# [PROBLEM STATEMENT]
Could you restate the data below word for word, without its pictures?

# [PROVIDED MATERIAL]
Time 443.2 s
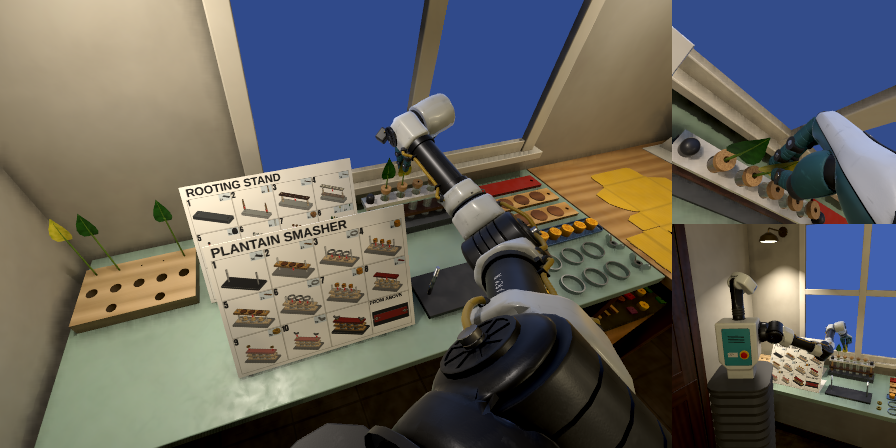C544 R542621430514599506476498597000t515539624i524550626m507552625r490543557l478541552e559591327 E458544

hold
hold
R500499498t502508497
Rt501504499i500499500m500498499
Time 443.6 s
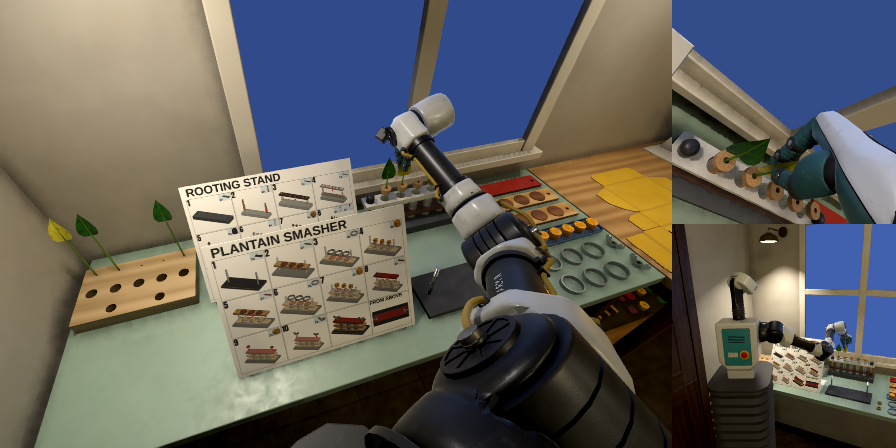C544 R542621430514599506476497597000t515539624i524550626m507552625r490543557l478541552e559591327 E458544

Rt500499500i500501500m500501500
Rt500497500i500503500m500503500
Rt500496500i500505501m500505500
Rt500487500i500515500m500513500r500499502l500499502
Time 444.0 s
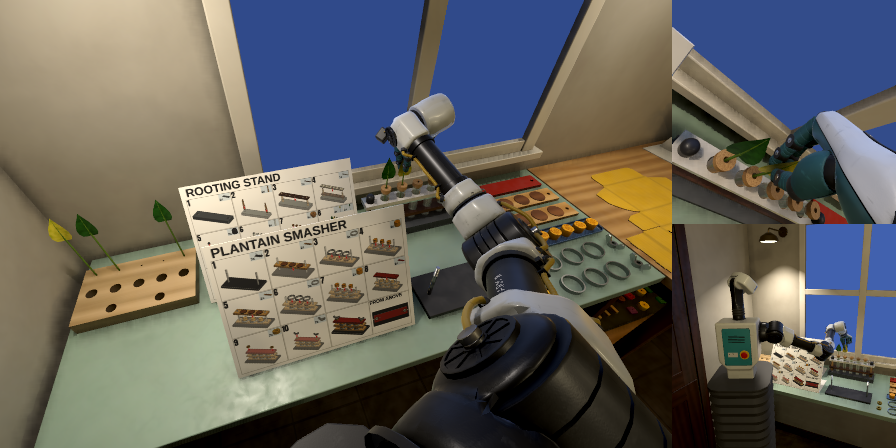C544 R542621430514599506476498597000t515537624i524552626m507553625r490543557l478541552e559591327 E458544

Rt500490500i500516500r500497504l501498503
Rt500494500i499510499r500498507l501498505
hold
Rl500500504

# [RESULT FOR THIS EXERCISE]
Time 443.2 s
C544 R542621430514599506476498597000t515539624i524550626m507552625r490543557l478541552e559591327 E458544

hold
hold
R500499498t502508497
Rt501504499i500499500m500498499
Time 443.6 s
C544 R542621430514599506476497597000t515539624i524550626m507552625r490543557l478541552e559591327 E458544

Rt500499500i500501500m500501500
Rt500497500i500503500m500503500
Rt500496500i500505501m500505500
Rt500487500i500515500m500513500r500499502l500499502
Time 444.0 s
C544 R542621430514599506476498597000t515537624i524552626m507553625r490543557l478541552e559591327 E458544

Rt500490500i500516500r500497504l501498503
Rt500494500i499510499r500498507l501498505
hold
Rl500500504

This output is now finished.